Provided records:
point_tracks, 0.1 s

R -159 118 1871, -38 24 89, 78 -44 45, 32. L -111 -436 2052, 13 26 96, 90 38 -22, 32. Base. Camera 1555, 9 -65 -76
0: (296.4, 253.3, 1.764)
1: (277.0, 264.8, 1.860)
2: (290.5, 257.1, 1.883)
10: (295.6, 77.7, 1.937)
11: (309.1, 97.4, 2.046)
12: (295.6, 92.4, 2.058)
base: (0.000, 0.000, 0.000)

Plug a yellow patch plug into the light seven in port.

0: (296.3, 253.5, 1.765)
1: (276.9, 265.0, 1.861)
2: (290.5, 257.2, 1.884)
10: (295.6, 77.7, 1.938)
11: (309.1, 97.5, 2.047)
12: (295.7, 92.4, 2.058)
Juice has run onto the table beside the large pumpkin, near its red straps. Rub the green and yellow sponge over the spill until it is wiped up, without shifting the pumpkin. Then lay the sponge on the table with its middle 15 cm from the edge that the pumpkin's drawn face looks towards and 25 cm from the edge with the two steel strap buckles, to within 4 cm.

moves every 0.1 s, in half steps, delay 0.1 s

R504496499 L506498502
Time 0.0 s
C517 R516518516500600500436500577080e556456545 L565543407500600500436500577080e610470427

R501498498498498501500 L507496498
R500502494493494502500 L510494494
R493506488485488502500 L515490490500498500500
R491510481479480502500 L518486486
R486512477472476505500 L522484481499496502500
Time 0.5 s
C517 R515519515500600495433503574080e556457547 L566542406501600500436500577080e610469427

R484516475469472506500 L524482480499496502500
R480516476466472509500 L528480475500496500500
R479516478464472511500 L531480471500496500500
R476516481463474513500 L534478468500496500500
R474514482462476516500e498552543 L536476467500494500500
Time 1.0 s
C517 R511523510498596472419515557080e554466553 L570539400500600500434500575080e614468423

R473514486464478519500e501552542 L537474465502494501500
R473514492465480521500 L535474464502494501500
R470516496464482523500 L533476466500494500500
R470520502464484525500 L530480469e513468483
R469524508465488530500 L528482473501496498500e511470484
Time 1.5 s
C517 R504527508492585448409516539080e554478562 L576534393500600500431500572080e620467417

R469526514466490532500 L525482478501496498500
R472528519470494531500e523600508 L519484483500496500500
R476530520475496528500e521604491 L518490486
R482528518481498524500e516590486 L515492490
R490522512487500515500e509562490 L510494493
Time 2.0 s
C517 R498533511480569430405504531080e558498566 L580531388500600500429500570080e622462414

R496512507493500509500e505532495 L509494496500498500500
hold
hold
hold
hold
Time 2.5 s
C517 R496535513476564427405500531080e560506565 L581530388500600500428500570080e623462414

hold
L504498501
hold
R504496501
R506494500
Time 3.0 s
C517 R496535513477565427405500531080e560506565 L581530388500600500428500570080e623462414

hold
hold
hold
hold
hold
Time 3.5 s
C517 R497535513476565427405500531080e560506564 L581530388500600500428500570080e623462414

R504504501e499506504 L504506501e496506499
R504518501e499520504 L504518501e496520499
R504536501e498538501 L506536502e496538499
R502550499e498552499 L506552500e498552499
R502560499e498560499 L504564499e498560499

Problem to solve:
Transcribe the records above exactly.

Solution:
point_tracks, 0.1 s

R -159 118 1871, -38 24 89, 78 -44 45, 32. L -111 -436 2052, 13 26 96, 90 38 -22, 32. Base. Camera 1555, 9 -65 -76
0: (296.4, 253.3, 1.764)
1: (277.0, 264.8, 1.860)
2: (290.5, 257.1, 1.883)
10: (295.6, 77.7, 1.937)
11: (309.1, 97.4, 2.046)
12: (295.6, 92.4, 2.058)
base: (0.000, 0.000, 0.000)

Plug a yellow patch plug into the light seven in port.

0: (296.3, 253.5, 1.765)
1: (276.9, 265.0, 1.861)
2: (290.5, 257.2, 1.884)
10: (295.6, 77.7, 1.938)
11: (309.1, 97.5, 2.047)
12: (295.7, 92.4, 2.058)
Juice has run onto the table beside the large pumpkin, near its red straps. Rub the green and yellow sponge over the spill until it is wiped up, without shifting the pumpkin. Then lay the sponge on the table with its middle 15 cm from the edge that the pumpkin's drawn face looks towards and 25 cm from the edge with the two steel strap buckles, to within 4 cm.

moves every 0.1 s, in half steps, delay 0.1 s

R504496499 L506498502
Time 0.0 s
C517 R516518516500600500436500577080e556456545 L565543407500600500436500577080e610470427

R501498498498498501500 L507496498
R500502494493494502500 L510494494
R493506488485488502500 L515490490500498500500
R491510481479480502500 L518486486
R486512477472476505500 L522484481499496502500
Time 0.5 s
C517 R515519515500600495433503574080e556457547 L566542406501600500436500577080e610469427

R484516475469472506500 L524482480499496502500
R480516476466472509500 L528480475500496500500
R479516478464472511500 L531480471500496500500
R476516481463474513500 L534478468500496500500
R474514482462476516500e498552543 L536476467500494500500
Time 1.0 s
C517 R511523510498596472419515557080e554466553 L570539400500600500434500575080e614468423

R473514486464478519500e501552542 L537474465502494501500
R473514492465480521500 L535474464502494501500
R470516496464482523500 L533476466500494500500
R470520502464484525500 L530480469e513468483
R469524508465488530500 L528482473501496498500e511470484
Time 1.5 s
C517 R504527508492585448409516539080e554478562 L576534393500600500431500572080e620467417

R469526514466490532500 L525482478501496498500
R472528519470494531500e523600508 L519484483500496500500
R476530520475496528500e521604491 L518490486
R482528518481498524500e516590486 L515492490
R490522512487500515500e509562490 L510494493
Time 2.0 s
C517 R498533511480569430405504531080e558498566 L580531388500600500429500570080e622462414

R496512507493500509500e505532495 L509494496500498500500
hold
hold
hold
hold
Time 2.5 s
C517 R496535513476564427405500531080e560506565 L581530388500600500428500570080e623462414

hold
L504498501
hold
R504496501
R506494500
Time 3.0 s
C517 R496535513477565427405500531080e560506565 L581530388500600500428500570080e623462414

hold
hold
hold
hold
hold
Time 3.5 s
C517 R497535513476565427405500531080e560506564 L581530388500600500428500570080e623462414

R504504501e499506504 L504506501e496506499
R504518501e499520504 L504518501e496520499
R504536501e498538501 L506536502e496538499
R502550499e498552499 L506552500e498552499
R502560499e498560499 L504564499e498560499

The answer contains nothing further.